25. Sophia

Màu nền
Font chữ
Font size
Chiều cao dòng

– Znakomicie. Jesteśmy w ciemnej dupie i nie mamy pojęcia, gdzie iść. Dzięki, Ollie, wielkie dzięki za wsparcie – piekliłam się, krążąc tam i z powrotem w małym, obskurnym pokoiku hotelowym w którym się zatrzymaliśmy.

Mieszkaliśmy w tym miejscu od trzech dni i po prostu miałam wszystkiego serdecznie dość. Znałam już na pamięć zarówno nasz wspólny, okropny pokój, jak i wszystkie puste, brudne uliczki miasteczka. Zdecydowanie nie było tutaj żadnego rozłożystego drzewa na klifie – nic a nic. Byłam pewna, bo pytaliśmy chyba wszystkich mieszkańców – ich liczba nie przekraczała pięciuset, a ja byłam zdesperowana; a raczej to Oliver pytał, bo znał hiszpański o wiele lepiej ode mnie.

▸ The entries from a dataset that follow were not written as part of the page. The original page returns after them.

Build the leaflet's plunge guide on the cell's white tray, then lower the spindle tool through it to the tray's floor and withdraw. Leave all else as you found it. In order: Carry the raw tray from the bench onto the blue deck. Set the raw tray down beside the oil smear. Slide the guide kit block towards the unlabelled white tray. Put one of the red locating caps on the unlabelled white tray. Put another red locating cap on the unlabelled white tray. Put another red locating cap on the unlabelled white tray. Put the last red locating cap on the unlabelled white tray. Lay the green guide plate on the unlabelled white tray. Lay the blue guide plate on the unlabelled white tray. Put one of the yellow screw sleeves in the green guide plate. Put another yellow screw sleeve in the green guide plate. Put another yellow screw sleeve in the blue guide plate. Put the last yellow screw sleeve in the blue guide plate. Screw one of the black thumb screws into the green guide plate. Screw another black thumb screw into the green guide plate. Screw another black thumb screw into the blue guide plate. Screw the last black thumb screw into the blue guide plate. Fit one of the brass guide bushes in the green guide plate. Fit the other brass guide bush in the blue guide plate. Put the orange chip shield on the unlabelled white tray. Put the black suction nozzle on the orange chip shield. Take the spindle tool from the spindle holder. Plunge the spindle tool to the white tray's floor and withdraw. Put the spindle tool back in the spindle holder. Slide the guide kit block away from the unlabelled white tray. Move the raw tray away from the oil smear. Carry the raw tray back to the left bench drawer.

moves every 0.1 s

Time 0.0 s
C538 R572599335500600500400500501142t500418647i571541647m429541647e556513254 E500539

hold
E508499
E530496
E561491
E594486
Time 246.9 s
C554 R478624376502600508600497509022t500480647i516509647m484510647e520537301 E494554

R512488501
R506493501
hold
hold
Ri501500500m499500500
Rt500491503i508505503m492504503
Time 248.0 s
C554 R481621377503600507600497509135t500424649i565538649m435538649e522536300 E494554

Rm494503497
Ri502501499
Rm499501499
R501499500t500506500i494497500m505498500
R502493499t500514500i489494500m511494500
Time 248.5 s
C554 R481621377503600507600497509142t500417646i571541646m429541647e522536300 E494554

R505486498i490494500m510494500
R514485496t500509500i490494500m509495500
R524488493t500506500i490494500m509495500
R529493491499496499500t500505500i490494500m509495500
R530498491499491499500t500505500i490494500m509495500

I nic. Nie byliśmy nawet o krok bliżej, a ja już dawno straciłam nadzieję i cierpliwość. Po prostu traciliśmy czas, chociaż nie chciałam się do tego przyznać.

– Jeszcze chwila, a wydepczesz dziurę w dywanie. Nie wiem, czy znajdziemy coś równie okropnego, więc lepiej uważaj – zaryzykował Oliver, próbując mnie rozbawić, ale osiągnął jedynie to, że warknęłam i ledwo powstrzymałam chęć rzucenia mu się do gardła.

Nawet wygląd pokoju wydawał się mieć na celu doprowadzenie mnie do szału. Pomieszczenie utrzymane było w barwach brązu – normalnie sprawiałoby to, że pomieszczenie byłoby przytulny, ten odcień jednak był tak bardzo mdły, że odechciewało mi się żyć. Nie miałam ochoty patrzeć na ohydny odcień zasłon, ścian, pościeli i wspomnianego już przez Olivera dywanu, który na dodatek był tak puszysty, że przy każdym kroku miałam wrażenie, jakbym zapadała się w podłogę. To było dziwne uczucie i bynajmniej nie na moje skołatane nerwy.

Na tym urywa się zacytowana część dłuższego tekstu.